Per quanto riguarda il ruolo e la posizione dell'Ordine sull'intera questione si può preliminarmente affermare:
1)     
Il riconoscimento degli istituti privati interessa direttamente il MURST, gli istituti stessi e gli allievi di detti istituti;
2)     
I Consigli Regionali dell'Ordine entrano in causa nel momento in cui debbono esaminare l'attestato finale rilasciato dall'Istituto al fine di prendere atto (o meno) che l'interessato può esercitare l'attività psicoterapeutica; da questo punto di vista i decreti di "riconoscimento per i fini di cui all'art. 3 della legge 56/89" a suo tempo emanati sono ancora vigenti e, dunque, i titoli che gli istituti rilasceranno avranno valore.

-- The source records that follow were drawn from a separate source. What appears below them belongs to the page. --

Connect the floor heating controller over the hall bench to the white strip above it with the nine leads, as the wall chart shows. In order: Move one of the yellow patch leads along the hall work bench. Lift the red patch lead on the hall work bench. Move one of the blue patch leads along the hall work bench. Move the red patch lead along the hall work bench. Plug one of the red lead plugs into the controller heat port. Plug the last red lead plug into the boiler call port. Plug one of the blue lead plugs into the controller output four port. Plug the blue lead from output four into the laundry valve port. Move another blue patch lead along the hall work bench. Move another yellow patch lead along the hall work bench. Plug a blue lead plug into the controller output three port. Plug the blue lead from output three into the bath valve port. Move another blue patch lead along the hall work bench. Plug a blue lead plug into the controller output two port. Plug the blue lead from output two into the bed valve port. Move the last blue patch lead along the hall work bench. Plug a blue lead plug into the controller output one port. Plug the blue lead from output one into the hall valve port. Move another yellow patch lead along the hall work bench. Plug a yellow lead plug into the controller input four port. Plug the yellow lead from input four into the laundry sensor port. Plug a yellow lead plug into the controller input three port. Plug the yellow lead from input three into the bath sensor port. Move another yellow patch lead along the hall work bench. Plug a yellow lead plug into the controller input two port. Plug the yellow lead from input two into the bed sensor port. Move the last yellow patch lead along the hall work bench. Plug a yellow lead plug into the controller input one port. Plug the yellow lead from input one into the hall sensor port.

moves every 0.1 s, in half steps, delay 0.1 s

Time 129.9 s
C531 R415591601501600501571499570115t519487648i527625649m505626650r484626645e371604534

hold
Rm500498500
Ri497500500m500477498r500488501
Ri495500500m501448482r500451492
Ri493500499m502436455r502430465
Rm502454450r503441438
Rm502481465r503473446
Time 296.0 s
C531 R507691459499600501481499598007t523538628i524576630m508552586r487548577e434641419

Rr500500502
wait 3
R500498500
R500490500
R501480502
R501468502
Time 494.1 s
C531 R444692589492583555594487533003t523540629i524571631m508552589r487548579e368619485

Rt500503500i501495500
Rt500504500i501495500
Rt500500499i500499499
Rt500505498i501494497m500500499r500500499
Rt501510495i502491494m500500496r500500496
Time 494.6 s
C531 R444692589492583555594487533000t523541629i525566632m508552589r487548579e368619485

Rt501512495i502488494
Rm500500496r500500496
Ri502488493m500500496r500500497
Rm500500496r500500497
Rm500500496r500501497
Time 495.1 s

È opportuno notare che altri problemi si potranno porre all'esame dei diplomi di specializzazione rilasciati dalle Università: alcune facoltà mediche ritengono, in assenza di disposizioni precise e sulla base di riferimenti non sempre corretti che si trovano nello statuto di dette scuole, che i diplomi in psicologia clinica, in psichiatria e in neuropsichiatria infantile valgano ai fini dell'art. 3; alcuni accademici ritengono che il diploma in psicologia del ciclo della vita avrà, nel momento in cui la scuola diverrà quadriennale, lo stesso valore; potrà darsi che i Consigli Regionali sollevino, così come hanno fatto alcuni Ordini dei Medici, obiezioni ad una impostazione tanto estensiva;
3)     
Il Consiglio Nazionale ha, invece, l'attribuzione di "esprimere pareri, su richiesta degli Enti Pubblici ovvero di propria iniziativa, anche sulla qualificazione di istituzioni non pubbliche per la formazione professionale (art. 26 punto F della legge 56/89) ed essa può ben legarsi al problema di assicurare uniformità di funzione, anziché rigidamente di ordinamento, tra istituti pubblici e privati;
4)     
Su un più generale piano di politica professionale è interesse dell'Ordine tutelare e qualificare il canale formativo privato in ambito psicoterapeutico (e non solo in tale ambito) e dare prospettive sicure a coloro che, sulla base di un decreto ministeriale, hanno avviato o aderito ad iniziative formative impegnative e costose (siano essi gli psicologi allievi, docenti o gestori delle scuole riconosciute);
5)     
Il passaggio dalla psicoterapia come "arte medica", pur negativo e preoccupante, essendo errato sul piano giuridico ed espresso incidentalmente non dovrebbe avere particolare importanza."
Paolo Michielin, Presidente dell'Ordine degli Psicologi su "La professione di Psicologo" n. 7 agosto '95.